It is my great pleasure to have the opportunity to talk about my interpreting and translating career. I was born into a bilingual family in Yugoslavia – Hungarian and Serbian/Croatian. My family lived on the territory of Serbia and had relatives both in Serbia and in Hungary. As it happens in bilingual families, the two (or more) languages were spoken equally and daily in our house and formal education, radio and TV programs, newspapers and magazines were available in both languages. I migrated to Australia in 1992 and became an accredited translator in 1994, although I had worked as a translator and interpreter for a number of years before I migrated.
From an early age, I wanted to be an interpreter and translator and all my studies were directed towards that goal. When I just started to talk, relatives from the Hungarian side of the border visited and wanted to communicate with my mother who did not speak much Hungarian. They asked me to interpret between them and explained that I just had to say what they had said in Hungarian to my mother in Serbian. After I had understood that it was that easy, I started and never stopped. Apart from being fascinated with how different languages work and wanting to express different things, I found that the often overlooked interpreter and the invisible translator have a role which is extraordinarily powerful because we are a bridge which connects two worlds which would not have meaningful contact without us.
This work can never get boring. Even with standard documents, there are always some surprises and challenges. There is a very wide range of types of texts that need to be translated that I am always learning something new: from geography, history, names and their origins to health, taxation, and legal issues. There is so much to learn from all these materials that it is like reading a good book. Even sitting at home alone, translation is very much a two-way process – I feel that I am not the only one giving.
The industry has changed a lot over my career. I used to work on a typewriter, with translations delivered to clients manually, and relied on hard copy dictionaries. I have collected about 150 dictionaries! The fax machine made our lives a bit easier, and after that the computer came along.

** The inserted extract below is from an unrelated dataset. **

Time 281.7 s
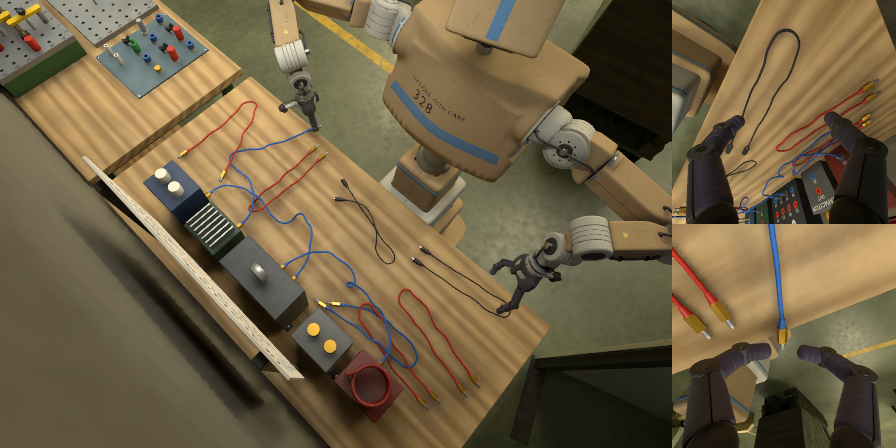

At first the computers and fonts did not work so well, and before the internet and email, the computer was just another version of the typewriter (with the advantage of being able to delete text without making a hole in the document and having to start all over again).
The internet and the email made the most significant difference and with them, computers started to make more sense to me. At the beginning, the internet was slow and frustrating, but it improved considerably within a relatively short time and became more accepted. Now we can work from anywhere and have clients from all over the world. This is a great advantage. Another advantage is that we can access not only dictionaries, but an endless number of articles on anything we work on and within seconds or minutes find the right term for almost anything. And we learn so many other things along the way. In the last few years, demand for translation work has gone up to a level which has never been seen before.
To those who may be considering a career in this profession, I would, first of all, say that we need young people to join the profession and that they will be well-supported and mentored by their senior colleagues, training organisations and employers. I would strongly advise them to use every opportunity to study and improve their knowledge of the languages, keep up to date with ever‑emerging new technologies, be flexible and have patience with building their careers, know how to apply the principles of the Code of Ethics, and know that interpreters and translators are students for life. Choosing this career means that we are enrolling in a life‑long course that will never finish.
To finish, I would like to share a recipe with you. A lot of people may be familiar with ‘burek’, ‘chevapi’, ‘veshalica’, ‘muchkalica’, ‘musaka’, ‘sarma’ (sour cabbage rolls), ‘baklava’, ‘djuvech’ – dishes which we share with the Turks, Greeks and Middle-Eastern people. I decided to share a simpler dish that everyone will like: Leskovachka muchkalica (Лесковачка мућкалица-Leskovačka mućkalica):
- Chop up leftover meat from your last barbeque
- Depending on the quantity of meat, chop and fry brown onion/s until soft
- Add chopped roasted capsicum in the pot with the onion, plus the chopped up barbequed meat and a can or two of chopped tomatoes.
- Add salt (or Vegeta – a mixture of dry spices used for everything, available in every supermarket, but it contains salt, so be careful), smoked paprika flakes, sweet and hot paprika powder – this dish needs to be spicy!
- Boil it until all ingredients come together and the juice thickens/reduces and eat it with thick slabs of fresh (white) bread.
Пријатно! Dobar tek! Jó étvágyat! Bon appétit! Or as the Aussies say: Two, four, six, eight, bog in, don’t wait!
Elizabeth Comor is a Certified Translator in Serbian (both directions), Croatian (both directions) and English into Hungarian.